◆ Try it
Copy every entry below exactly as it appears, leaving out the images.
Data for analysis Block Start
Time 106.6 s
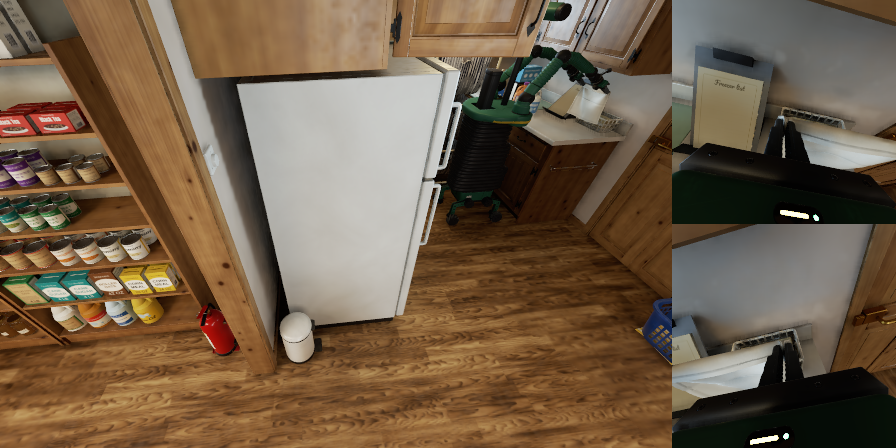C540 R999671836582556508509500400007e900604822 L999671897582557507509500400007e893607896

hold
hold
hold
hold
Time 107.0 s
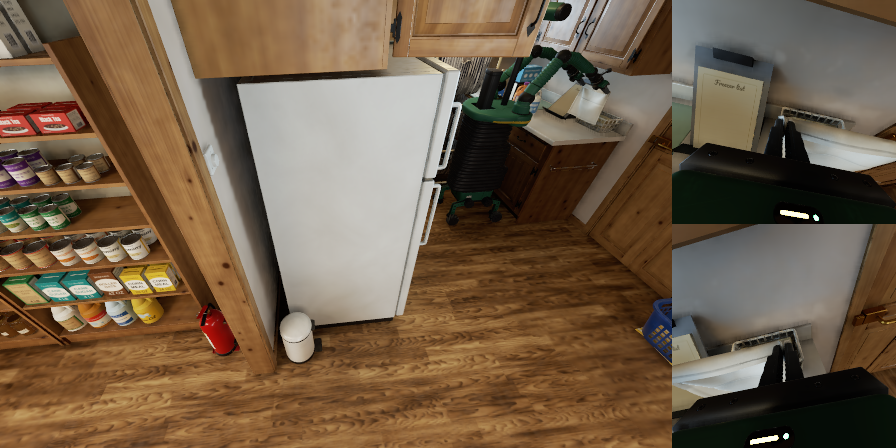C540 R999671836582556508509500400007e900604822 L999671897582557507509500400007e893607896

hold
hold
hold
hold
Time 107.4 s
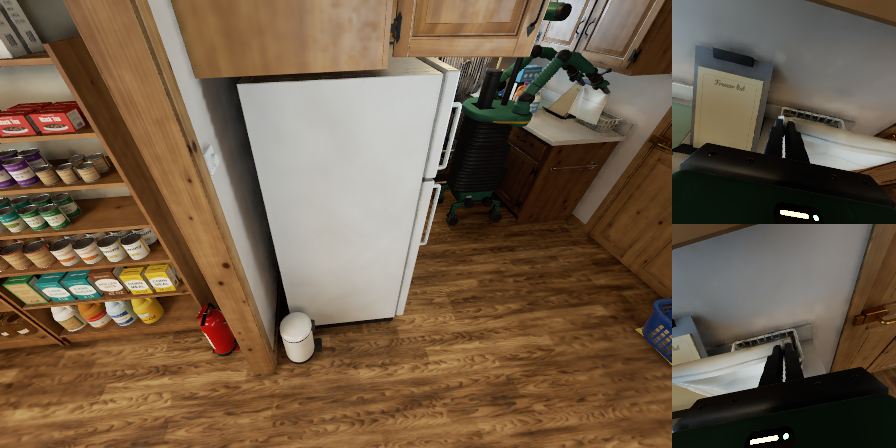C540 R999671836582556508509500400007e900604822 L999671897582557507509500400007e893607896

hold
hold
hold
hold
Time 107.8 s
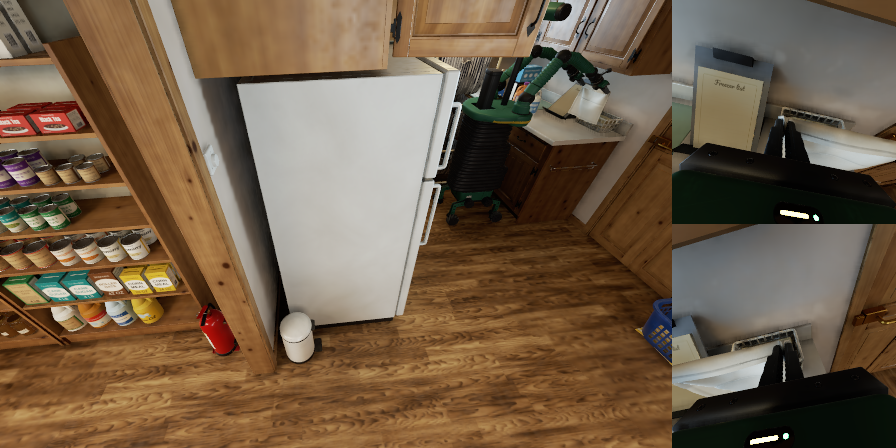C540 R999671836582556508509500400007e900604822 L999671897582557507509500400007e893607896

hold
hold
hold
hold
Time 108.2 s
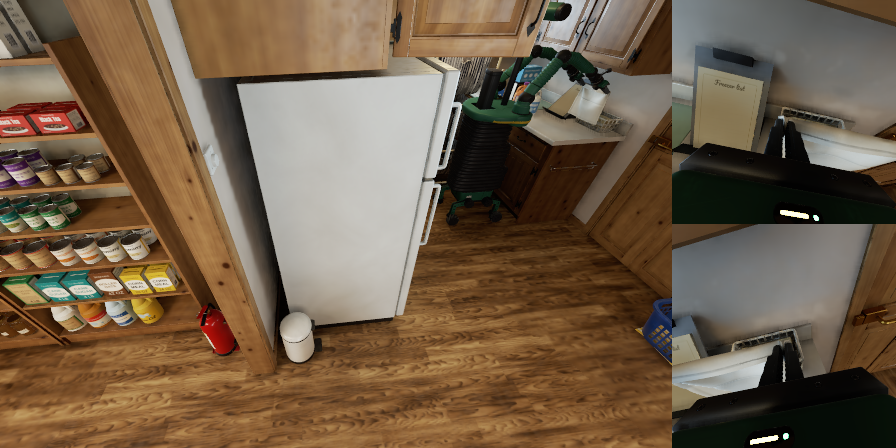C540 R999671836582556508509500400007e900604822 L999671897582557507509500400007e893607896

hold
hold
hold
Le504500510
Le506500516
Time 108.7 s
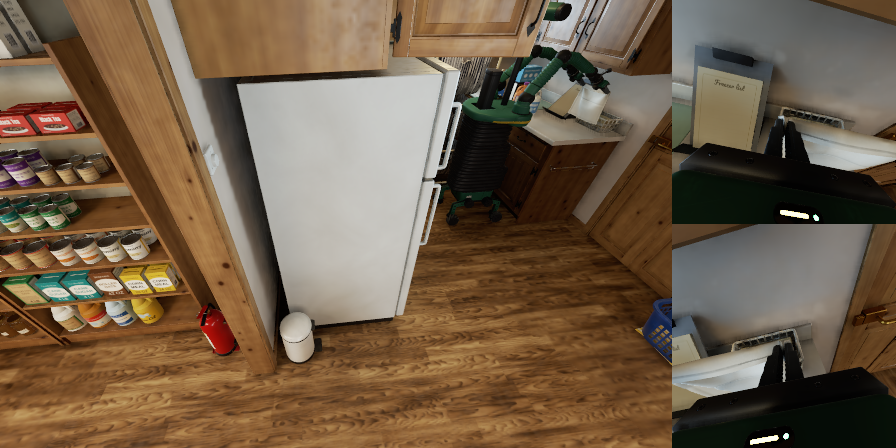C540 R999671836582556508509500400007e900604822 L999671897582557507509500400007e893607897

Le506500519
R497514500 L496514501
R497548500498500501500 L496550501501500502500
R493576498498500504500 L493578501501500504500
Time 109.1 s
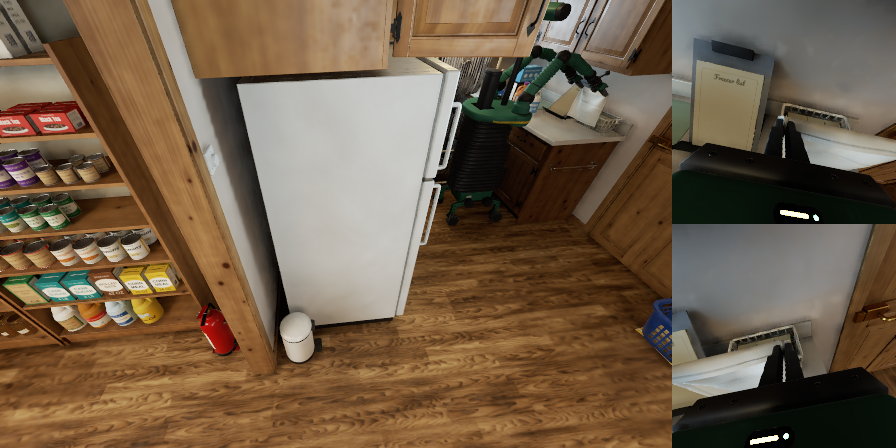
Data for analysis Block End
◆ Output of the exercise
Time 106.6 s
C540 R999671836582556508509500400007e900604822 L999671897582557507509500400007e893607896

hold
hold
hold
hold
Time 107.0 s
C540 R999671836582556508509500400007e900604822 L999671897582557507509500400007e893607896

hold
hold
hold
hold
Time 107.4 s
C540 R999671836582556508509500400007e900604822 L999671897582557507509500400007e893607896

hold
hold
hold
hold
Time 107.8 s
C540 R999671836582556508509500400007e900604822 L999671897582557507509500400007e893607896

hold
hold
hold
hold
Time 108.2 s
C540 R999671836582556508509500400007e900604822 L999671897582557507509500400007e893607896

hold
hold
hold
Le504500510
Le506500516
Time 108.7 s
C540 R999671836582556508509500400007e900604822 L999671897582557507509500400007e893607897

Le506500519
R497514500 L496514501
R497548500498500501500 L496550501501500502500
R493576498498500504500 L493578501501500504500
Time 109.1 s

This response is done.